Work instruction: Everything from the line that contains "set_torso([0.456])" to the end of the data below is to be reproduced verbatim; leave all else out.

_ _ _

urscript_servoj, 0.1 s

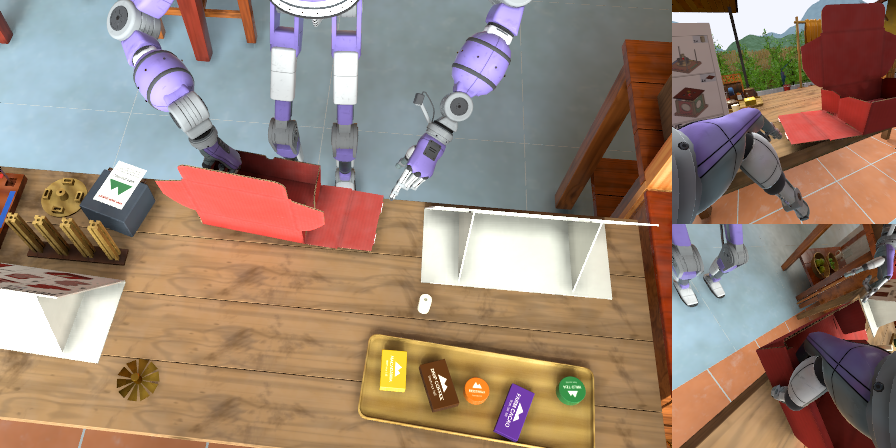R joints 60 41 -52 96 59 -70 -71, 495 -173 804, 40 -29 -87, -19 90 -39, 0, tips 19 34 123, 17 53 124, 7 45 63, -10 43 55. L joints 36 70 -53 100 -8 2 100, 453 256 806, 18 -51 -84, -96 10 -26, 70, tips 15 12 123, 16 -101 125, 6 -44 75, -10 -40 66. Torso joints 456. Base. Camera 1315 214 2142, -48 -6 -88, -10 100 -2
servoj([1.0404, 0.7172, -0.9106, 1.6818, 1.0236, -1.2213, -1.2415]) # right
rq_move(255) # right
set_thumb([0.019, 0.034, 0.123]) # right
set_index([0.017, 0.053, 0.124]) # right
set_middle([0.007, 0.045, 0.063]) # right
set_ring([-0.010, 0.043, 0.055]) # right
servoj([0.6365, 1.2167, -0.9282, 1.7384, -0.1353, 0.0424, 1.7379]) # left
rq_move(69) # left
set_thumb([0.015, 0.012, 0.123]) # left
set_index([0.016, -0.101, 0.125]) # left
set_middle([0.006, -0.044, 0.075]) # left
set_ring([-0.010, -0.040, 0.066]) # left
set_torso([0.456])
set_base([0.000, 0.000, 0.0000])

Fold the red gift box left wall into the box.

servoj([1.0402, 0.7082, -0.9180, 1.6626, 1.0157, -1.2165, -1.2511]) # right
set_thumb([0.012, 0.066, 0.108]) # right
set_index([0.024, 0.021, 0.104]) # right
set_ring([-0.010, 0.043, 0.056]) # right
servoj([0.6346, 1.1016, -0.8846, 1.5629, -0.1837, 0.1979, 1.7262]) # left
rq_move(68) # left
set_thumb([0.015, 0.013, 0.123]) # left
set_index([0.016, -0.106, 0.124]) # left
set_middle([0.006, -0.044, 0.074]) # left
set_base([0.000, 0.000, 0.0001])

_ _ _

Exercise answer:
set_torso([0.456])
set_base([0.000, 0.000, 0.0000])

Fold the red gift box left wall into the box.

servoj([1.0402, 0.7082, -0.9180, 1.6626, 1.0157, -1.2165, -1.2511]) # right
set_thumb([0.012, 0.066, 0.108]) # right
set_index([0.024, 0.021, 0.104]) # right
set_ring([-0.010, 0.043, 0.056]) # right
servoj([0.6346, 1.1016, -0.8846, 1.5629, -0.1837, 0.1979, 1.7262]) # left
rq_move(68) # left
set_thumb([0.015, 0.013, 0.123]) # left
set_index([0.016, -0.106, 0.124]) # left
set_middle([0.006, -0.044, 0.074]) # left
set_base([0.000, 0.000, 0.0001])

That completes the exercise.